The ombudsman said that as a result of dialogue with Kyiv, it has been possible to return Russians who were in Ukraine after the start of the special operation and who, she said, were prevented from returning to their homeland. To date, as a result of the dialogue with the Ukrainian side, 45 truckers, 36 sailors, crew members of four ships, and employees of the Rosatom enterprise have been returned.
There are no reports from Ukrainian pre-trial detention facilities and camps from which one could conclude the condition for Russian prisoners of war.
International organizations turn a blind eye to this. For example, Human Rights Watch only called on Ukraine to stop publishing videos of Russian prisoners of war and violating their rights.
“We urge the Ukrainian authorities not to publish in social networks and messengers videos about captured Russian soldiers… In particular, those that show them being humiliated or intimidated. Such treatment of military personnel violates the protection of the Geneva Conventions, which are designed to ensure that servicemen are treated with dignity on all sides” – the organization said.
On the Ukrainian side, there is a big number of videos of torture of the POWs with legs shot out, eyes gouged out, and throats slit.
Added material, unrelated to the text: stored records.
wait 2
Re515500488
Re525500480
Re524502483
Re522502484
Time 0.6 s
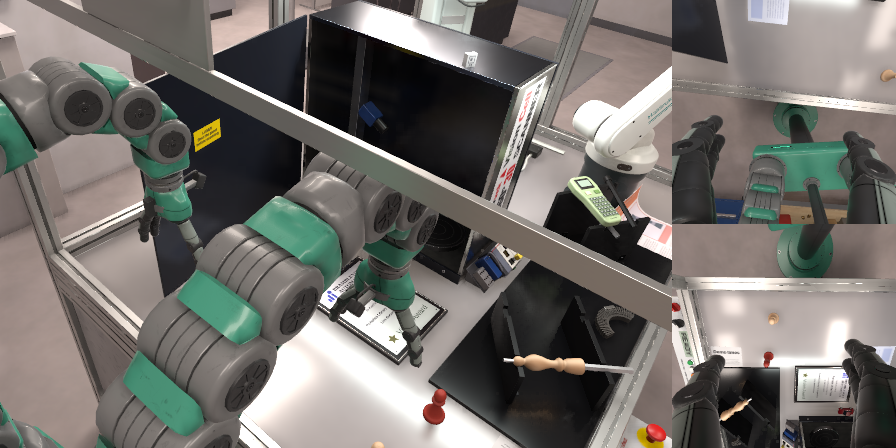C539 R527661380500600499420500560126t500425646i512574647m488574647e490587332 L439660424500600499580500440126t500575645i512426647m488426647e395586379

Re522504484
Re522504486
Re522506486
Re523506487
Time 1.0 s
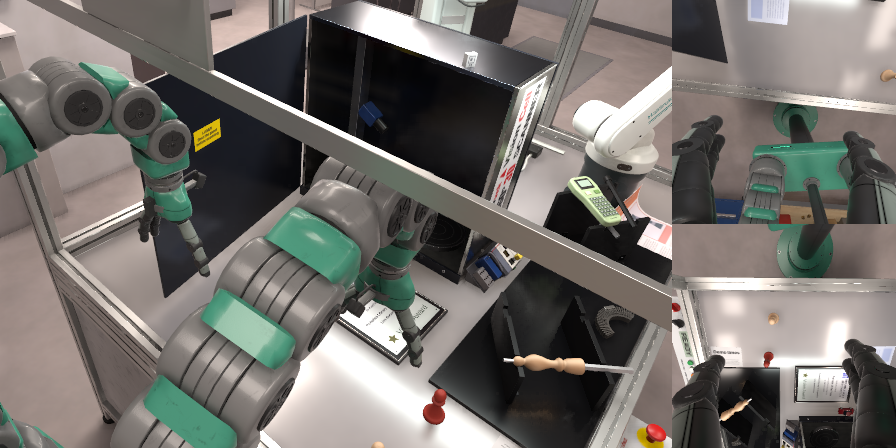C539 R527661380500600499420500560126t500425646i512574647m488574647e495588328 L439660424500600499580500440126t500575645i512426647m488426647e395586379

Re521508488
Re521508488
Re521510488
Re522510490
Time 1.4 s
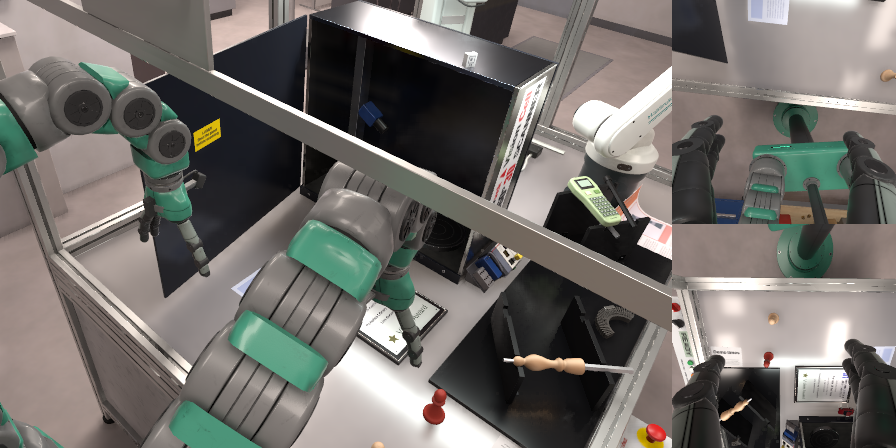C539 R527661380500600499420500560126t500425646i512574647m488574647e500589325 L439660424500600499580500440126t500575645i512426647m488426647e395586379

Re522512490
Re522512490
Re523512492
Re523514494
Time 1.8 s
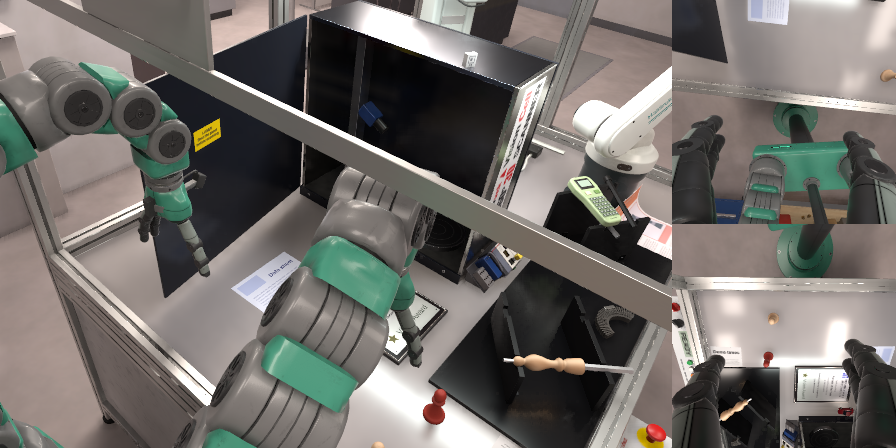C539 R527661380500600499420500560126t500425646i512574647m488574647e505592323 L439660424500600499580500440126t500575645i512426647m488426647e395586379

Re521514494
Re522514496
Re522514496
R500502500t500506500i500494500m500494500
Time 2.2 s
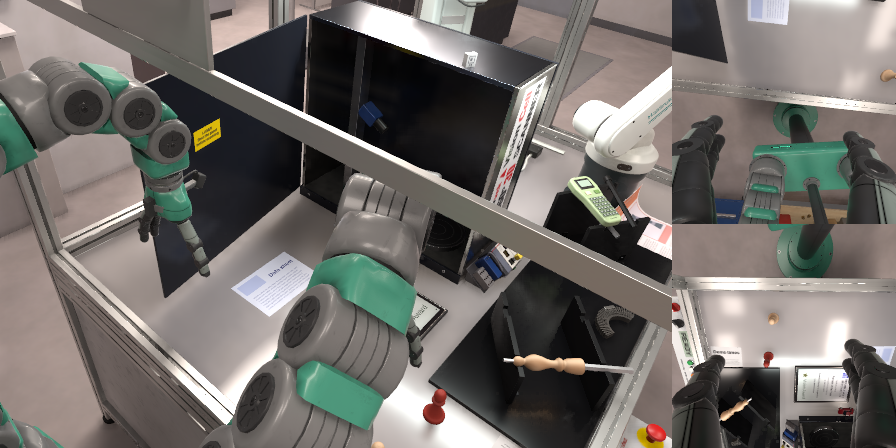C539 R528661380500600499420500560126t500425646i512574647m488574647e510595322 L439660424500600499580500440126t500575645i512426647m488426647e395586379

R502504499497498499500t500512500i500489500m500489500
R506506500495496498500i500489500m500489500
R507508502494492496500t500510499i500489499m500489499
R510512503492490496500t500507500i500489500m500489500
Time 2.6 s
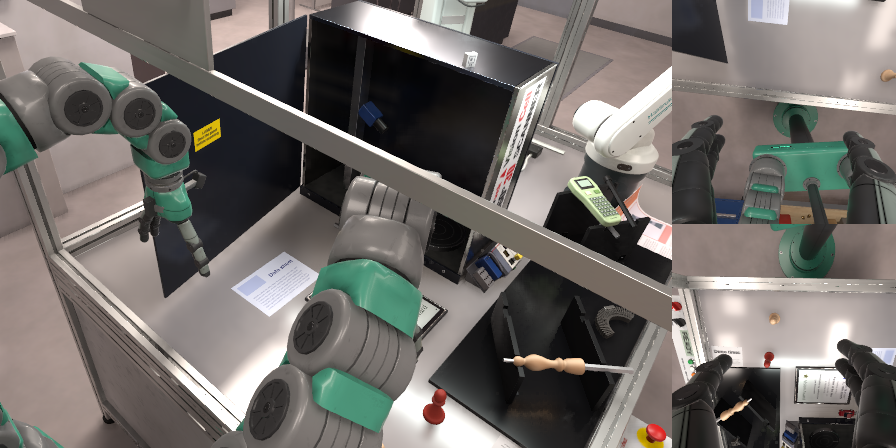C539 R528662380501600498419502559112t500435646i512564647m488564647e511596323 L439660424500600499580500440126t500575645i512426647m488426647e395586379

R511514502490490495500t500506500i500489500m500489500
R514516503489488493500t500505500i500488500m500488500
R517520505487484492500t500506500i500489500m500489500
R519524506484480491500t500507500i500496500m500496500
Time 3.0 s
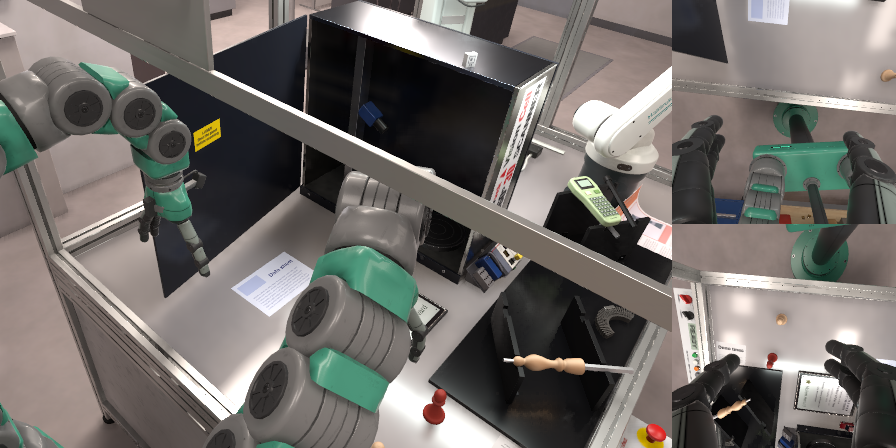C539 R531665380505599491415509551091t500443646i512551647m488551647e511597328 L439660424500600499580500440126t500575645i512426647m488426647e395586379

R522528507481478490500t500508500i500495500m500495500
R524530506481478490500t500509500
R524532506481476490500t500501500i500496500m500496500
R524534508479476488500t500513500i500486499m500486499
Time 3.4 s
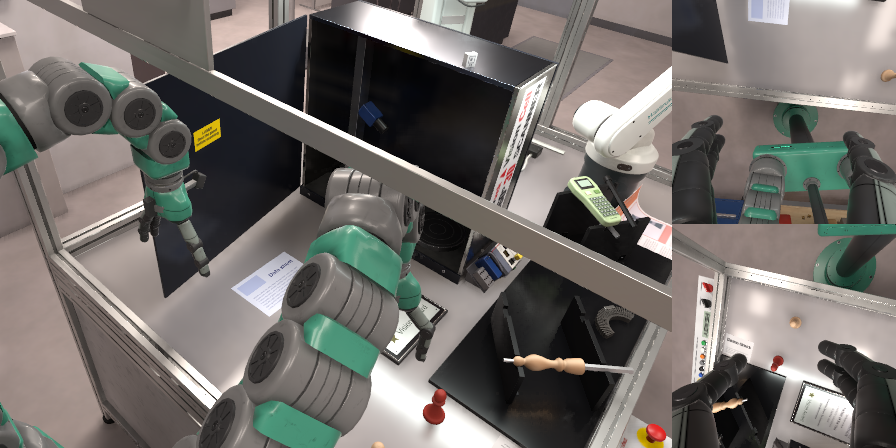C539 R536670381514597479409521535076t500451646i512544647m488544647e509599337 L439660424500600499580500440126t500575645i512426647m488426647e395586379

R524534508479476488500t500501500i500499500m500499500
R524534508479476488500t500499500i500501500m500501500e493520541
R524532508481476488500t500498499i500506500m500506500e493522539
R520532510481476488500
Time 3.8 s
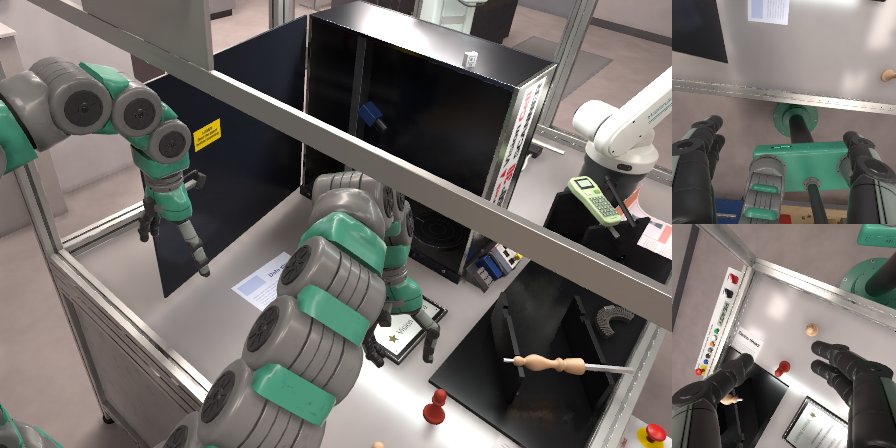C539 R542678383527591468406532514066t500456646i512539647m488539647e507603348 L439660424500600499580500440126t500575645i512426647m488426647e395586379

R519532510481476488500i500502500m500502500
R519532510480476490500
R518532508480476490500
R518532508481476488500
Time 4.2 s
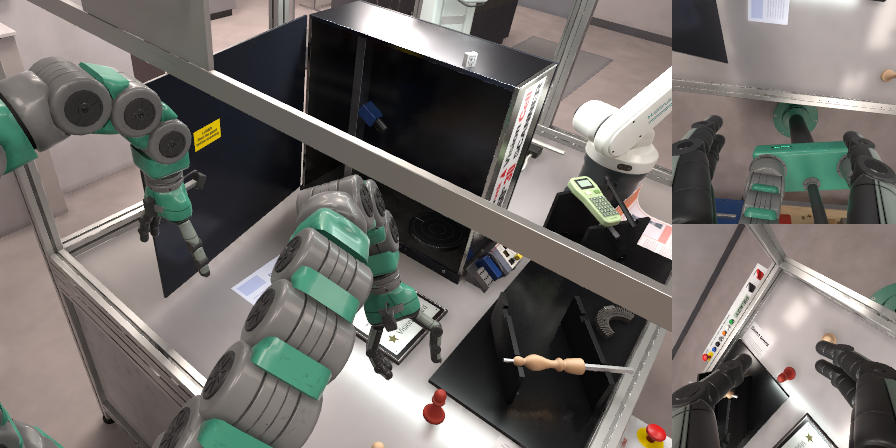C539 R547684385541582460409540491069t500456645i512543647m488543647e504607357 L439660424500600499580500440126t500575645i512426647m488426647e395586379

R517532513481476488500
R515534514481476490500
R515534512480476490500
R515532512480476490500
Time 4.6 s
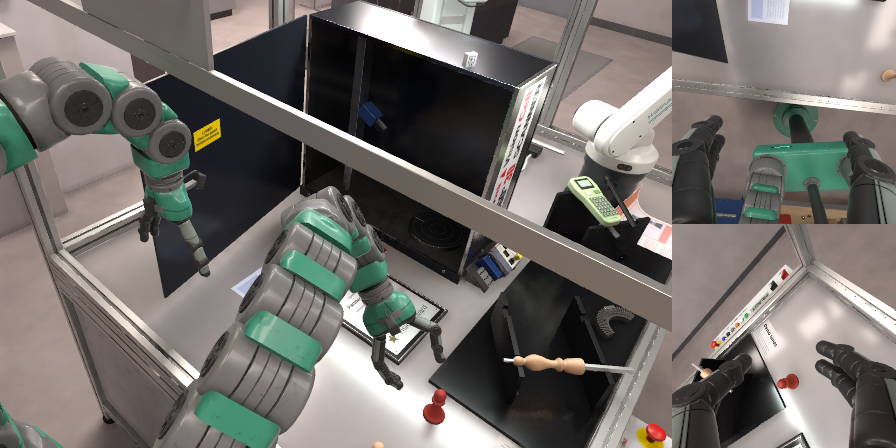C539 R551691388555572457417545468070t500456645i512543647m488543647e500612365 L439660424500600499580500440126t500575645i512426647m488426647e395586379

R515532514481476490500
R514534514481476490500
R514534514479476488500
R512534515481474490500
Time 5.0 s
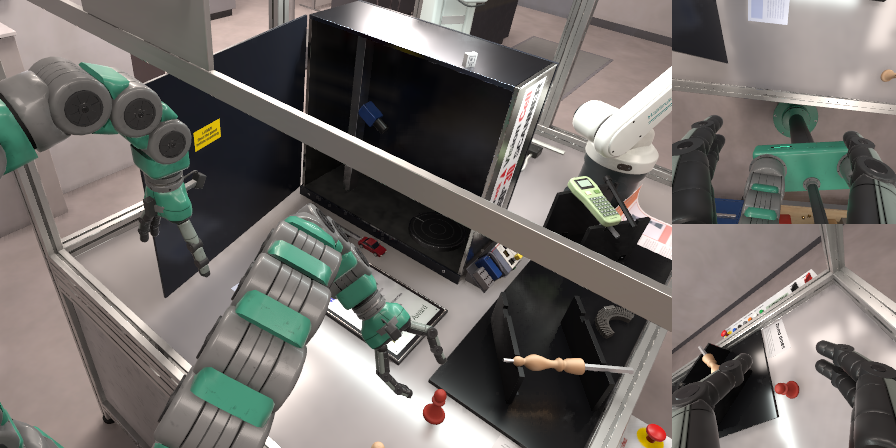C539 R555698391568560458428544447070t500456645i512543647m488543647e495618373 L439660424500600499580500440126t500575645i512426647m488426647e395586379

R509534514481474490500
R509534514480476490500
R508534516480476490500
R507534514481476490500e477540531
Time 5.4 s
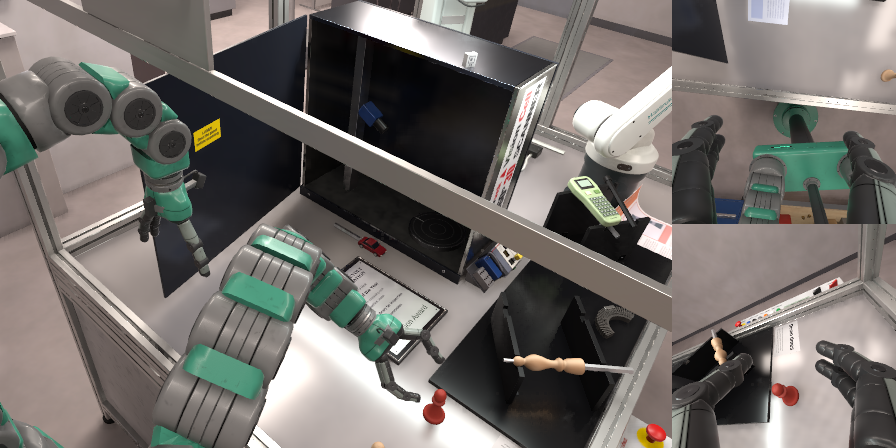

In addition, there are stories of Russian soldiers returning from captivity about beatings and psychological abuse, as well as testimonies of civilian residents of the DPR and LPR about the tortures in secret prisons in the Mariupol airport or the Kramatorsk airfield in 2014-2015.
After the start of the military special operation in Ukraine, the Ombudsman started working with 1.4 million refugees, whose arrival on the territory of the Russian Federation generated “a huge volume of new subjects“. The ombudsman has already received over 3,000 complaints in cases related to the special operation.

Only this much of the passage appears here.